SPONSORS: Representatives Wynne, Wang, Belcher, Brumsickle, Fraser, P. Johnson, G. Cole, Ballard, Rayburn, Horn, O'Brien, D. Sommers, Rust, Miller, Morton, Morris, Mitchell, Ferguson, Wood, Riley, Wilson, Basich, Forner, Hargrove, Silver, Heavey, Chandler, Broback, Moyer, Schmidt, Carlson, Vance, Van Luven, Zellinsky, Hine, Tate, Dellwo, Betrozoff, Haugen, Paris, Winsley, Lisk, Bowman, Orr, May, Brough, J. Kohl, Kremen, Ludwig, Roland, Pruitt, Spanel, Casada and Rasmussen
HOUSE COMMITTEE ON REVENUE
SENATE COMMITTEE ON WAYS & MEANS
Majority Report: Do pass.
Signed by Senators McDonald, Chairman; Craswell, Vice Chairman; Amondson, Bailey, Bauer, Bluechel, Cantu, Gaspard, Hayner, M. Kreidler, Metcalf, Murray, Newhouse, Saling, L. Smith, Talmadge, Williams, and Wojahn.

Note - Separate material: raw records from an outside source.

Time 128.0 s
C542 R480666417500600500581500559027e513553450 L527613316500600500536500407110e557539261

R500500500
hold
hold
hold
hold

Staff: Terry Wilson (786‑7715)
Hearing Dates: February 24, 1992; February 25, 1992
BACKGROUND:
Senior citizens at least 61 years old and persons who are retired from regular employment because of physical disability are eligible for tax relief on their personal residences. If the person's disposable household income is $30,000 or less, the person is entitled to defer any property taxes and special benefit assessments imposed on the property. If the person's disposable household income is $26,000 or less, the person is also entitled to a partial property tax exemption.

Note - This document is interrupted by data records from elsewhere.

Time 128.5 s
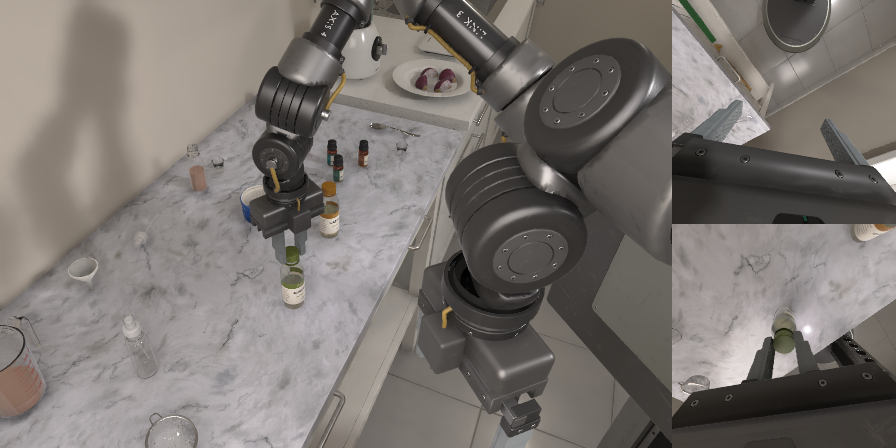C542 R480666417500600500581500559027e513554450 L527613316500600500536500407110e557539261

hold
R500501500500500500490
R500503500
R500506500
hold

Disposable income is the sum of federally defined adjusted gross income and the following, if not already included: capital gains, deductions for loss, depreciation, pensions and annuities, military pay and benefits, veterans benefits, social security benefits, dividends, and interest income. The income of a spouse and cotenants with an ownership interest in the residence is included in disposable income.

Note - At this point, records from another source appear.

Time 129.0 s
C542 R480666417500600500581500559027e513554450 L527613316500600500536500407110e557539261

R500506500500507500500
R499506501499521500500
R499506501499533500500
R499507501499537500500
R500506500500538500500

If a person was retired for less than the entire year, but for at least two months, then an annual disposable income is calculated only from the retirement income.
SUMMARY:
The calculation of retirement income is changed for persons whose retirement income is reduced when their spouse dies. If the income is reduced for at least two months, then an annual disposable income is calculated only from the retirement income after the death of the spouse.
Appropriation: none
Revenue: none
Fiscal Note: available
TESTIMONY FOR:
This bill responds to the needs of our constituents and corrects a problem the Department of Revenue has recognized.